Sylvia Eckhardt und ihre zehn Mitarbeiter haben viel zu tun. Das Dentallabor begeht in diesem Jahr das 25-jährige Bestehen. „Bevor wir eingezogen sind, befand sich hier die Kreisstelle für Unterrichtsmittel und die Gewerkschaft für Volksbildung“, berichtet Sylvia Eckhardt. Ursprünglich sollte das Gebäude zum Arbeitsamt umfunktioniert werden, dann stellte sich aber heraus, dass es für diesen Zweck viel zu klein war.
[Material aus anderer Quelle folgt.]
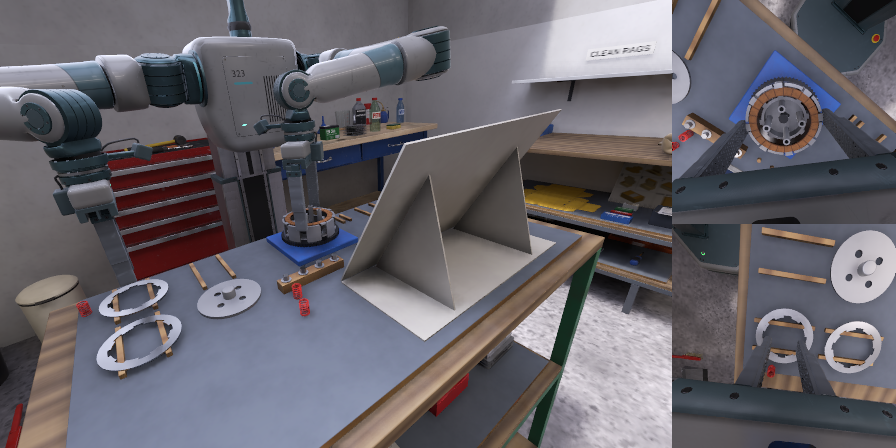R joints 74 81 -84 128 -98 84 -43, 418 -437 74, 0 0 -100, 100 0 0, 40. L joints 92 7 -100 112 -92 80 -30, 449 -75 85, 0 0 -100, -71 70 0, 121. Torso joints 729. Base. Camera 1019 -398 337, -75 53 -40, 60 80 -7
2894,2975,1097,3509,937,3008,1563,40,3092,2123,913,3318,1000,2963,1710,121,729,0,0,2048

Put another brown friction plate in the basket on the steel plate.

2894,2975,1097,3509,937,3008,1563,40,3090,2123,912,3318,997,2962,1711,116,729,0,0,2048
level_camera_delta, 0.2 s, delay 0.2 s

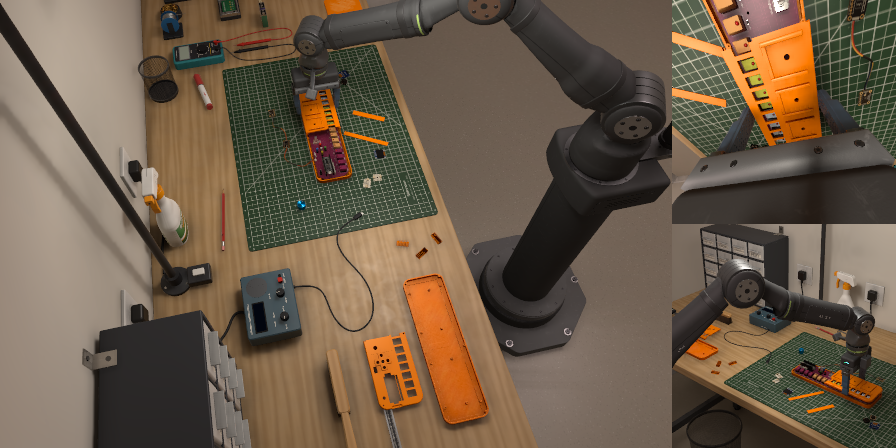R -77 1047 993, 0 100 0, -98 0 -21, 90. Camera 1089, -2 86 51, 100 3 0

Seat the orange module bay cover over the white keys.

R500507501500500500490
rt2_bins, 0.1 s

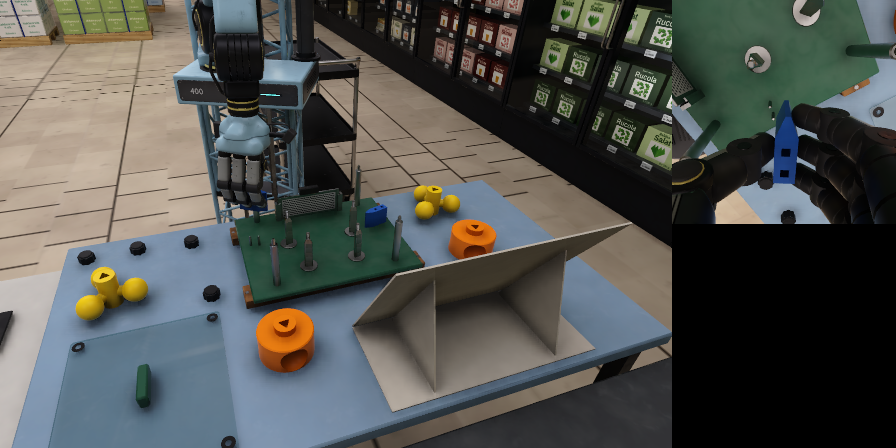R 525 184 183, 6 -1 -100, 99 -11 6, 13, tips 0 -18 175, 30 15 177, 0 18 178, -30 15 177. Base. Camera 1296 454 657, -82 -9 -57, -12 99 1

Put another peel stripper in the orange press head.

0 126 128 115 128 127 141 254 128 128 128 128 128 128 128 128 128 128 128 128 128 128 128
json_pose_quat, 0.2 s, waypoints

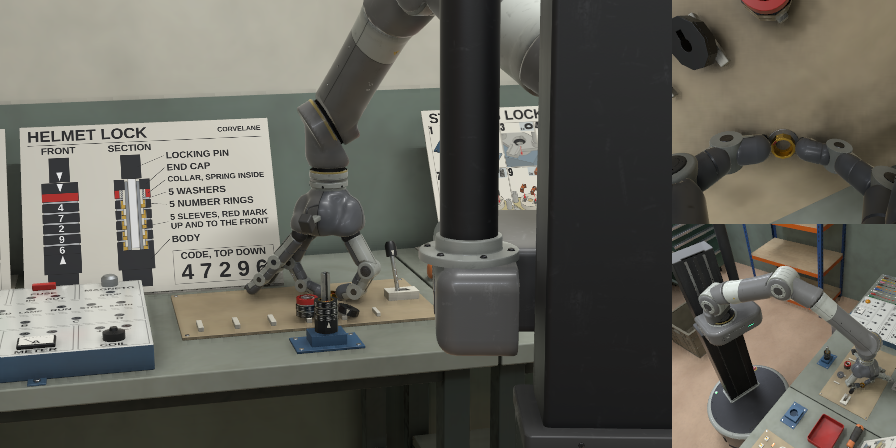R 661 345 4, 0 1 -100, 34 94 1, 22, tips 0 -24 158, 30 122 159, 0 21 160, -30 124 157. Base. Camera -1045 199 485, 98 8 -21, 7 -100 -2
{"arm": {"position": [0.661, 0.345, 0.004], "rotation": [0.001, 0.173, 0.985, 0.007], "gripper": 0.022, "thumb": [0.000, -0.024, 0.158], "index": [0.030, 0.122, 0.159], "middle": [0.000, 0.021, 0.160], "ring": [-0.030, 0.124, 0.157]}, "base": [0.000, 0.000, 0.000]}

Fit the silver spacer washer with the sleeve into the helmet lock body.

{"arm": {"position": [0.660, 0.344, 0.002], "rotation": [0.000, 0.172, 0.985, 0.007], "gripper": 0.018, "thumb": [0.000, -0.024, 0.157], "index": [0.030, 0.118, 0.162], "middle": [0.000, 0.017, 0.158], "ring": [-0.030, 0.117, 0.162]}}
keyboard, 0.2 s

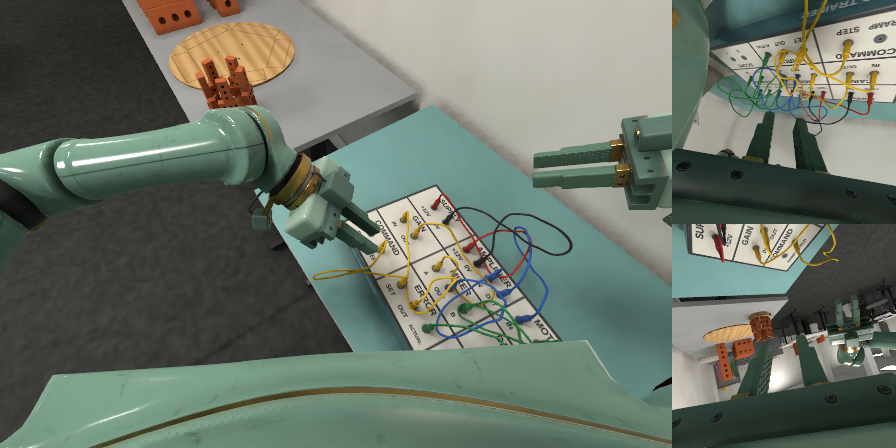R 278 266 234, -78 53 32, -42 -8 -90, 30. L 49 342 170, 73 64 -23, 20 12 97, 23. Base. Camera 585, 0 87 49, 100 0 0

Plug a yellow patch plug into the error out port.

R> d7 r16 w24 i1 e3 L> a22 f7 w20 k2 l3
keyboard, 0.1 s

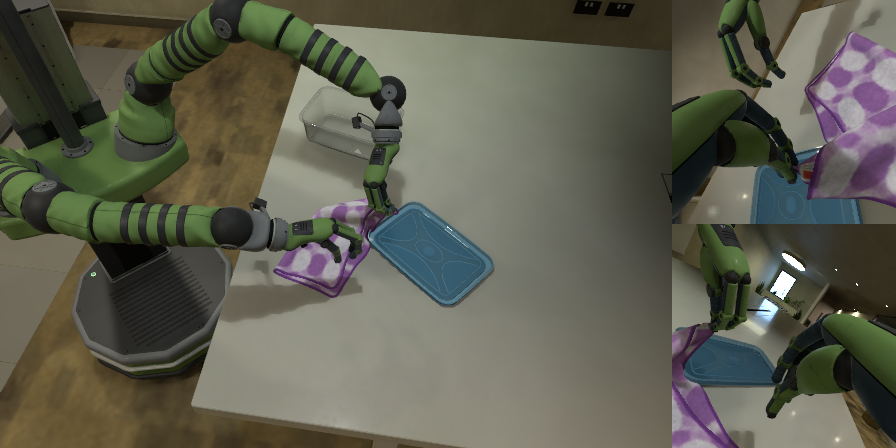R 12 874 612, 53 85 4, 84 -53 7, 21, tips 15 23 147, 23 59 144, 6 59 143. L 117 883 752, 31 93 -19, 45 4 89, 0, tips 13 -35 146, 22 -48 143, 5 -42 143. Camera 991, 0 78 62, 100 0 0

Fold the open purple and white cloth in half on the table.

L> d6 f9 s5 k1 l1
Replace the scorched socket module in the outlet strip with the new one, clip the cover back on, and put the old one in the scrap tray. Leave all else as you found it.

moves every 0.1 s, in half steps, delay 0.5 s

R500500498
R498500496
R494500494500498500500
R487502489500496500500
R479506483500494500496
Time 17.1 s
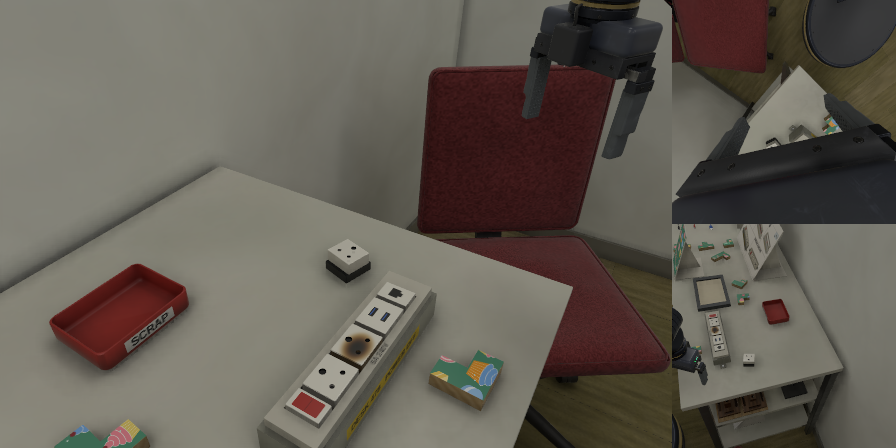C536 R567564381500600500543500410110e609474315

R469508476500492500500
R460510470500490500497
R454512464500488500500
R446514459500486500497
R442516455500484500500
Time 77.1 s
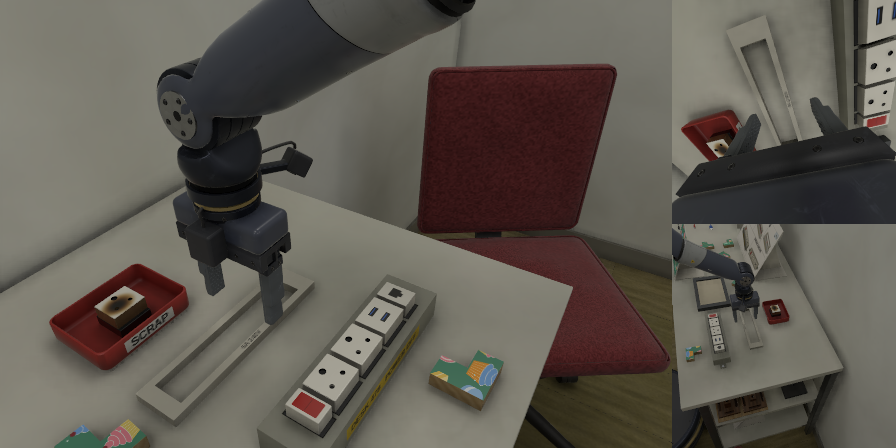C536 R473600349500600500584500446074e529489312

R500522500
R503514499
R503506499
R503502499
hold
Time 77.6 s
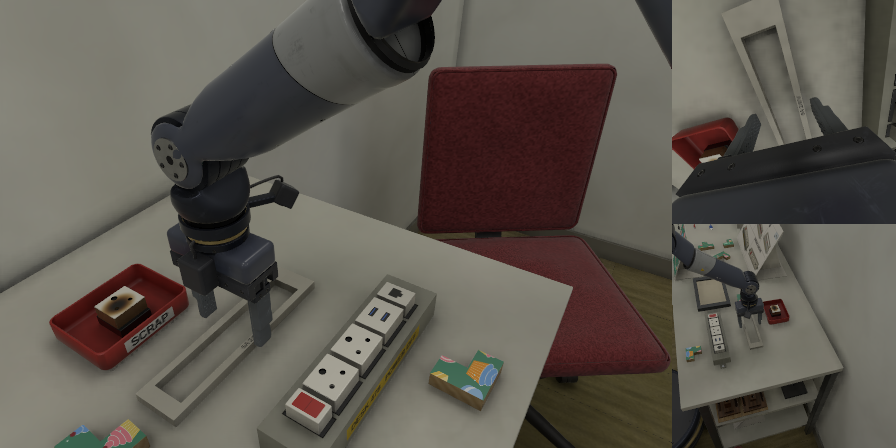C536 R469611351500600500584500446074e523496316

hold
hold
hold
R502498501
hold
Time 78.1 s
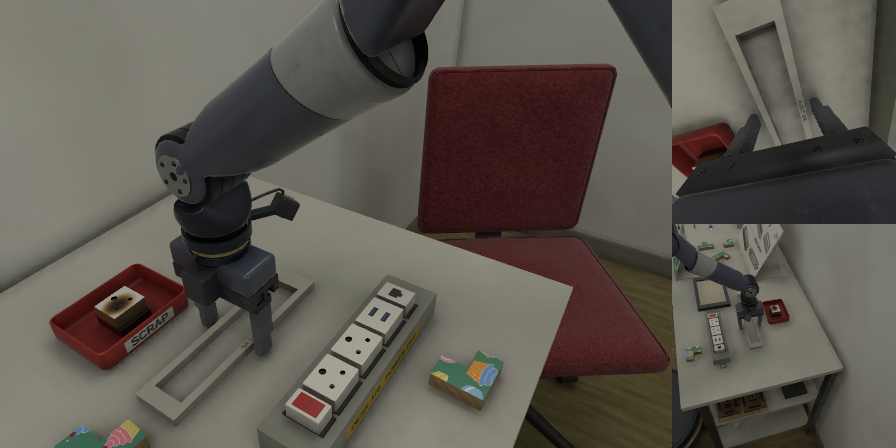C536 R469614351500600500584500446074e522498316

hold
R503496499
Die ersten Jahre war das Dentallabor zur Miete in dem ehemaligen Schul- und Wohnhaus untergebracht, doch nachdem immer mehr in das Gebäude investiert wurde, entschloss sich das Ehepaar Eckhardt zum Kauf. Das Gebäude, in dem sich das Dentallabor, Aufenthaltsräume und ein Keller befinden, steht unter Denkmalschutz. Die Kosten für die Sanierung betragen nach ersten Schätzungen 70 000 Euro. „Das ist ein tolles städtebauliches Ensemble“, stellt Prib fest.

Bis Mitte September soll der größte Teil der Bauarbeiten beendet sein. Das 25-jährige Bestehen des Dentallabors im Oktober wird trotzdem nicht auf dem Grundstück in der Lindenallee 5 gefeiert.